Apart from the unsightly appearance of overhead wires, there are many reasons why any extended system of supply of electricity should be carried out by underground cables. It is true that there have been no accidents in this country due to electric light wires falling, owing to the care bestowed on their insulation and erection; on account of the heat generated by the passage of the current through the leads no snow can accumulate on them, and therefore they are not subjected to the extra weight which destroyed so many of the telegraph and telephone wires in the last snow storm. Overhead electric light wires are exclusively used by the largest electric-supply company in London, and it is probable that, without further legislation takes place, other companies will shirk the expense of an underground system; and even a more dangerous method of running cables than that which has been condemned in the principal cities of the United States will become not the exception but the rule.
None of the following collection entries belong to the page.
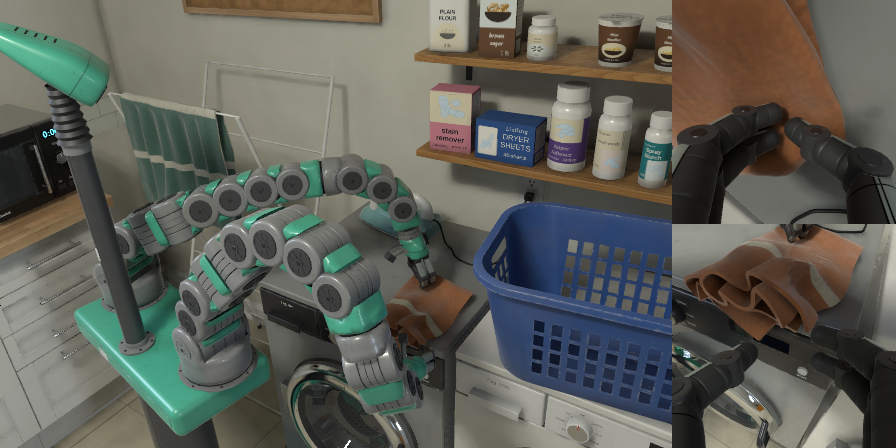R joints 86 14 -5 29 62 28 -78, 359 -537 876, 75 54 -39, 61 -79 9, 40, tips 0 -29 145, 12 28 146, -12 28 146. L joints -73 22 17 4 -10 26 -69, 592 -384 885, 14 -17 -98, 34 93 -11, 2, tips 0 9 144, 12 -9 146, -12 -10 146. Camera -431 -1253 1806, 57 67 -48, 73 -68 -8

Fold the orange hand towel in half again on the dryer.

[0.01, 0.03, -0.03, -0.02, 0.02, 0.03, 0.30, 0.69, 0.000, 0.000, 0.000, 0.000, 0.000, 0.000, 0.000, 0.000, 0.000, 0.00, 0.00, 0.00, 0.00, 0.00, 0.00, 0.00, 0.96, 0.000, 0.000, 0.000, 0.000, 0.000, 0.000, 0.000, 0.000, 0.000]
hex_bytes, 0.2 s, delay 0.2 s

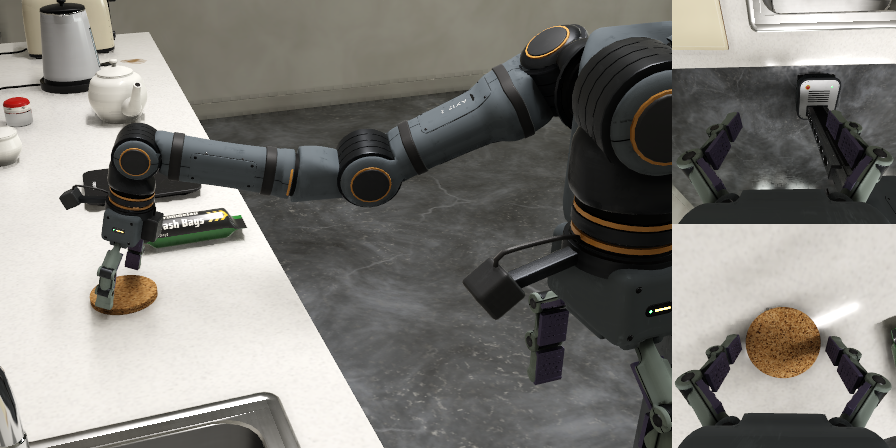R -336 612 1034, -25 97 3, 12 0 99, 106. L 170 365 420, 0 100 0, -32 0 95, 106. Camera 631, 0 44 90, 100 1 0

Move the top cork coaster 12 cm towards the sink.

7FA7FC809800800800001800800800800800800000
In the city of New York the process of conversion of the present overhead to an underground system is a fact about to be accomplished to a very great extent at least, in the near future. Since July, 1887, the Western Union Telegraph Company have occupied the conduits, which have been constructed and laid with some 500 miles of wire; also the Metropolitan Telephone and Telegraph Company have 1000 miles of wire in the subways; and the Edison Illuminating Company, whose conductors were laid in the trench at the time of construction, has more than 1000 miles of underground cable. The plan adopted is to build conduits of section, as in Fig. 30, which shows the subway in course of construction, with man-hole opening and exposed ends of conduits. The single tube at top is for distribution between man-holes, and some wires are shown entering the vault on the right from the service box in the foreground. The conduits are of various types; creosoted wooden tubes are placed in creosoted wooden casings; wrought-iron pipes are sometimes laid in asphaltic concrete with creosoted wooden box; another arrangement is to be of composition blocks on concrete, and cover them with brick—or wrought-iron pipe is lined with cement, and laid in hydraulic cement concrete and cased with creosoted plank. About 85 per cent. of all the conduits have been constructed on this plan, the interior diameter of the pipes being 2½ inches.
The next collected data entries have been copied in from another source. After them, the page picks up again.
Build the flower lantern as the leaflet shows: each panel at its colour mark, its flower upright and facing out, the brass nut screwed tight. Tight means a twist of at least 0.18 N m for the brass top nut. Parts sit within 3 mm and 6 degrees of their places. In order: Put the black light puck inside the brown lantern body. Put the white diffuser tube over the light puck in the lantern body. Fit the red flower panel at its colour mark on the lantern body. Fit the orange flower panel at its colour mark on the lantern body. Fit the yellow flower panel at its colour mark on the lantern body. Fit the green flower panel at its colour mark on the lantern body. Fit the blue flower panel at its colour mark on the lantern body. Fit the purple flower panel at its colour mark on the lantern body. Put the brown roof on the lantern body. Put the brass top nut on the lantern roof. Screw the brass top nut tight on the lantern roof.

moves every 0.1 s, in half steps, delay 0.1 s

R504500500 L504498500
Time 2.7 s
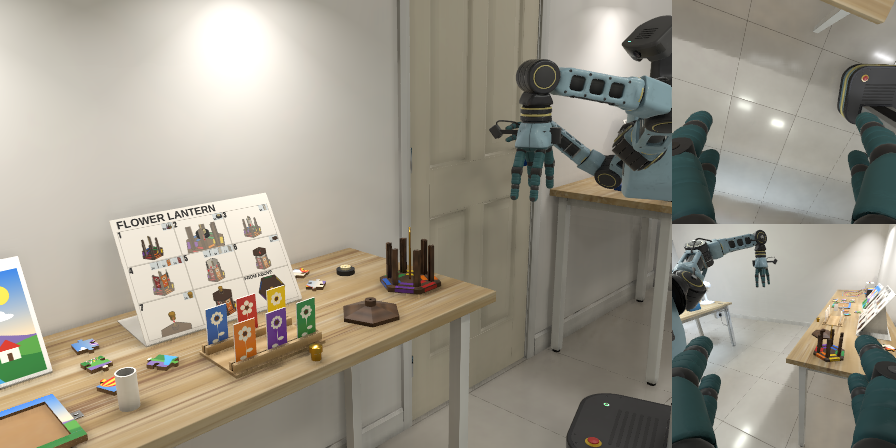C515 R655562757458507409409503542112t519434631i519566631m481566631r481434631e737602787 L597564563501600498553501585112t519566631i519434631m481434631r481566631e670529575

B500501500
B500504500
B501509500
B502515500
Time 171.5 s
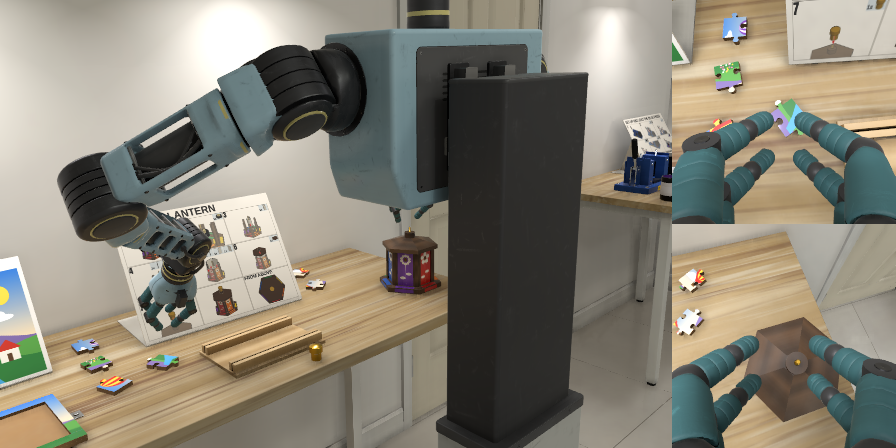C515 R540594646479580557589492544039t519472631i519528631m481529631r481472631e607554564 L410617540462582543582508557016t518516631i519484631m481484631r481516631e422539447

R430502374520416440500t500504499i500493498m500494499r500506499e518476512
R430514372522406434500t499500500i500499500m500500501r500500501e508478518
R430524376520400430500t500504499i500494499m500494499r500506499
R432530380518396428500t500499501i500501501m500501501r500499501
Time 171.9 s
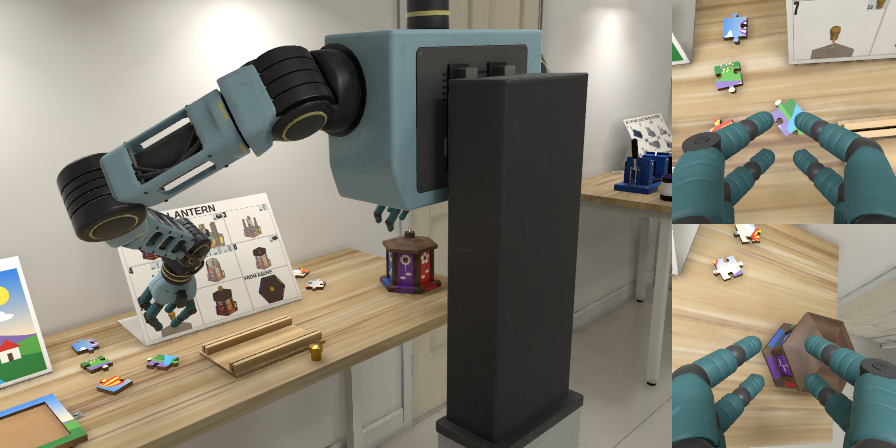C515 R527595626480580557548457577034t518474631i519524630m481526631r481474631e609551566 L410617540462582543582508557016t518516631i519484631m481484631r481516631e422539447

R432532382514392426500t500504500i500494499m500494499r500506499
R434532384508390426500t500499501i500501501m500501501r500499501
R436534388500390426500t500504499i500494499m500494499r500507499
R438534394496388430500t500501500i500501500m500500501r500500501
Fig. 31 shows how the street arc lighting wires are taken, also a branch for house use, out of the man-holes, which are placed at each street crossing. For the cleaning purposes and for drawing the cable through the conduits, these must be laid practically straight.

Fig. 32 illustrates a method proposed by Mr. Kenneth Mackenzie, which is somewhat similar to the system of conduit which, used at Tours for the past two years, has been found most efficient for the high potential supply mains to the transformers. The troughs would be about 4 ft. long and 15 in. deep, having spigot and socket joints at the ends like ordinary water pipes. Transverse pieces of wood, or preferably slate, would rest upon projections, and would support the mains, and a cover recessed as shown would make the conduit fairly water-tight; drain holes would be provided, and the branches to houses led off through glands in the side of troughs. The American plan is, doubtless, the best, as there is no space for moisture to collect in the conduits; but Mr. Mackenzie’s system is well worth trying, and has the advantage of being much cheaper in first cost.
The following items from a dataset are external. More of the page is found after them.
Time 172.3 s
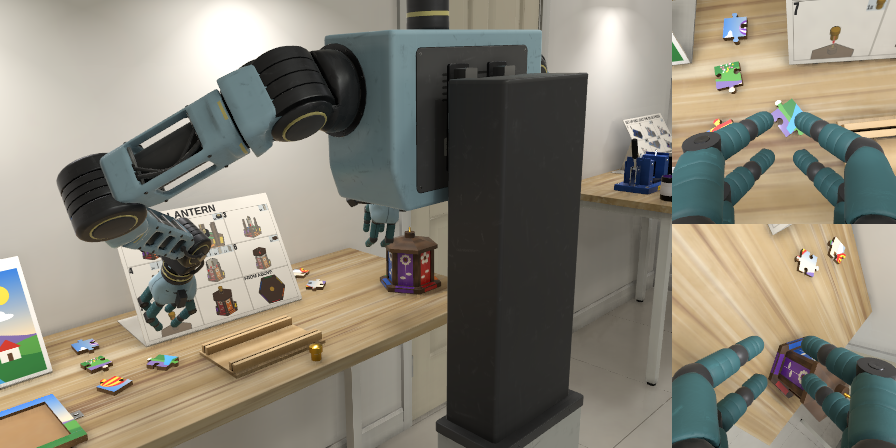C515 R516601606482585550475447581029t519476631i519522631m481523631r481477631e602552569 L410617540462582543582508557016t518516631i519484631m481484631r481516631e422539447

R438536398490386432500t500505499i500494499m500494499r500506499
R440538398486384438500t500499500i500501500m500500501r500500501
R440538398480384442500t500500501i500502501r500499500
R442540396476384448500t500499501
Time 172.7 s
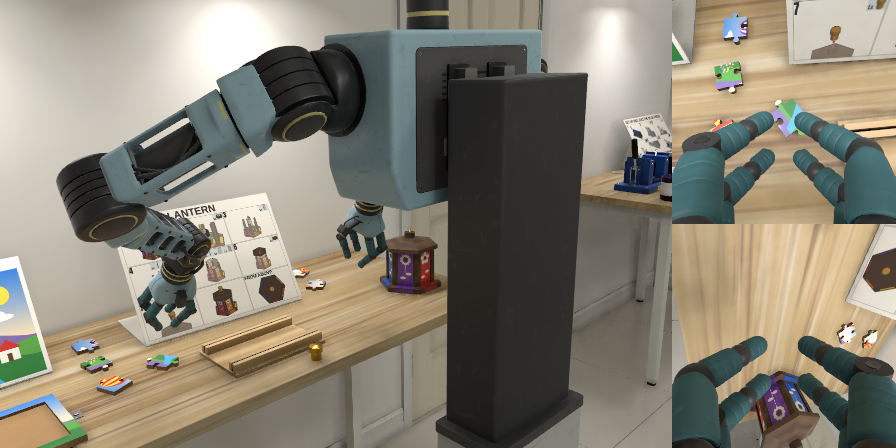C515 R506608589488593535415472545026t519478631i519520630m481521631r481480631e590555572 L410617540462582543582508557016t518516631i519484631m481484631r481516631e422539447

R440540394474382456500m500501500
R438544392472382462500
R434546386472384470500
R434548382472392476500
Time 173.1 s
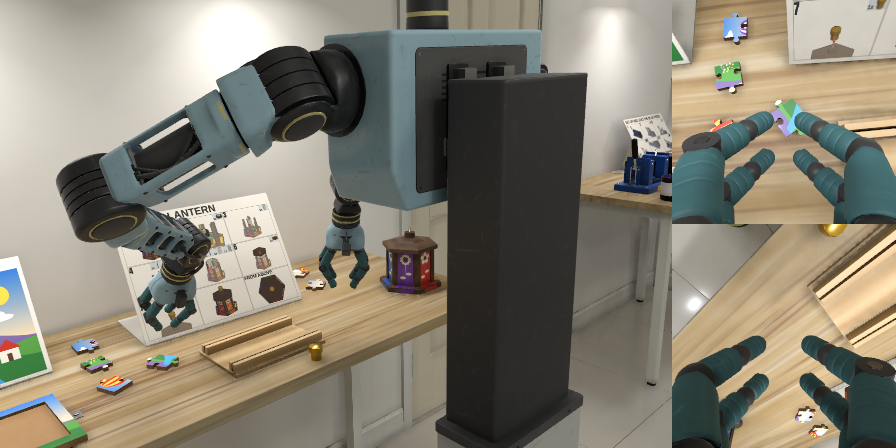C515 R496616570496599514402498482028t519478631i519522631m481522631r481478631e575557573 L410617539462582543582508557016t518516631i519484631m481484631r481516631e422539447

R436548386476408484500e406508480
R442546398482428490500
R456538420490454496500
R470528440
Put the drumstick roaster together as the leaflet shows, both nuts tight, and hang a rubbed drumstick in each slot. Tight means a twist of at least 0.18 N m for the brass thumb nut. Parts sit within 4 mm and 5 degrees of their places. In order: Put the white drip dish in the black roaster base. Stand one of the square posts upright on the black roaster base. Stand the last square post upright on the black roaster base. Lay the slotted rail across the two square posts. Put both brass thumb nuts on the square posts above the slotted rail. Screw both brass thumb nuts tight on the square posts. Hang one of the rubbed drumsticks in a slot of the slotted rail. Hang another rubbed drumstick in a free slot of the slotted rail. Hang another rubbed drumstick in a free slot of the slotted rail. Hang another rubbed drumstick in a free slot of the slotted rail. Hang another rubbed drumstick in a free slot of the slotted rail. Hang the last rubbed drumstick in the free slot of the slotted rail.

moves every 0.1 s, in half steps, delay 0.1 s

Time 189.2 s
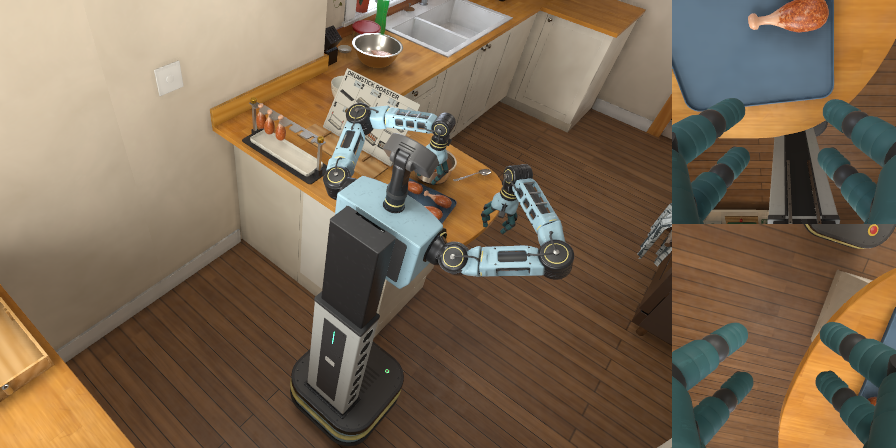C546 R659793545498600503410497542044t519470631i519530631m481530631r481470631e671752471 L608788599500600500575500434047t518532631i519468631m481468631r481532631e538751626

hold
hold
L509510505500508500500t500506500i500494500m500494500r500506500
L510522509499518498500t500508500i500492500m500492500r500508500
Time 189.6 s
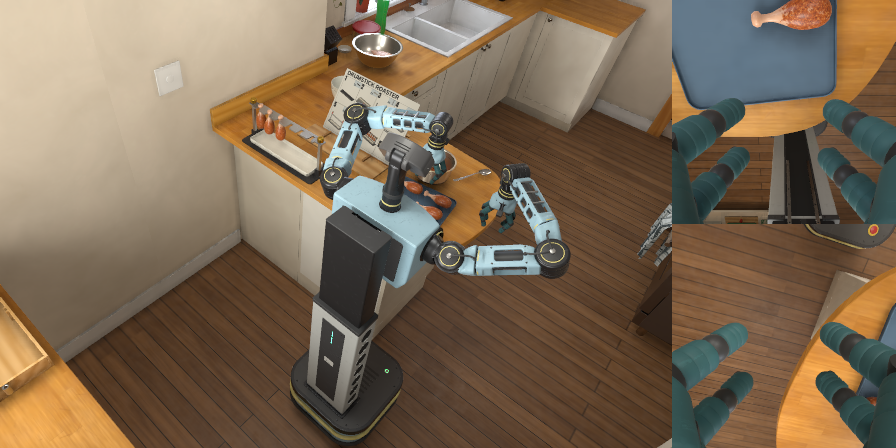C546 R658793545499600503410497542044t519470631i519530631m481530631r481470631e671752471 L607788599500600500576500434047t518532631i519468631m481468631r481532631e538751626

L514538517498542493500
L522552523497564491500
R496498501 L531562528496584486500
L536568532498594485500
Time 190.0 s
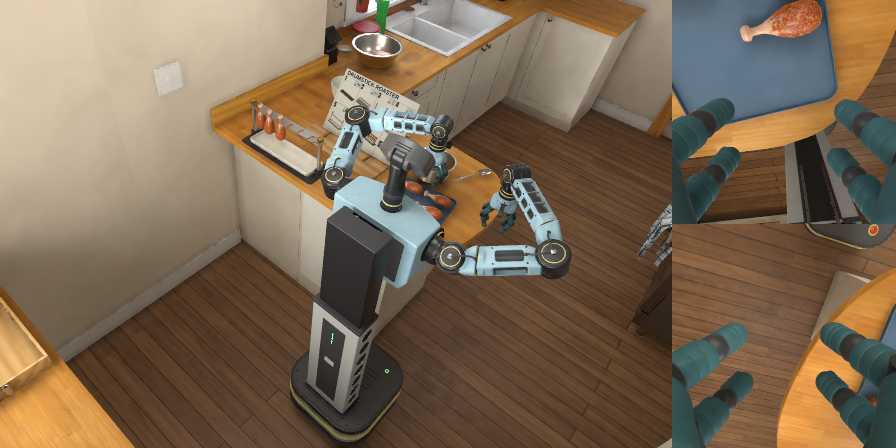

The Edison plan is to place two solid conductors in a tube which is filled up solid with an insulating material, suitable bends and offsets being supplied, so that the tube containing the two conductors can be buried in the ground like a gas-pipe. The system is very largely used both in the United States and in Continental cities; but it is doubtful whether the protection would suffice in our towns, where the streets are already at the mercy of the gas and water companies, whose workmen, with a single blow of a pick, might perforate the tube, and cause a dangerous short circuit.

THE INTERESTS OF GAS COMPANIES AS TO ELECTRIC LIGHTING.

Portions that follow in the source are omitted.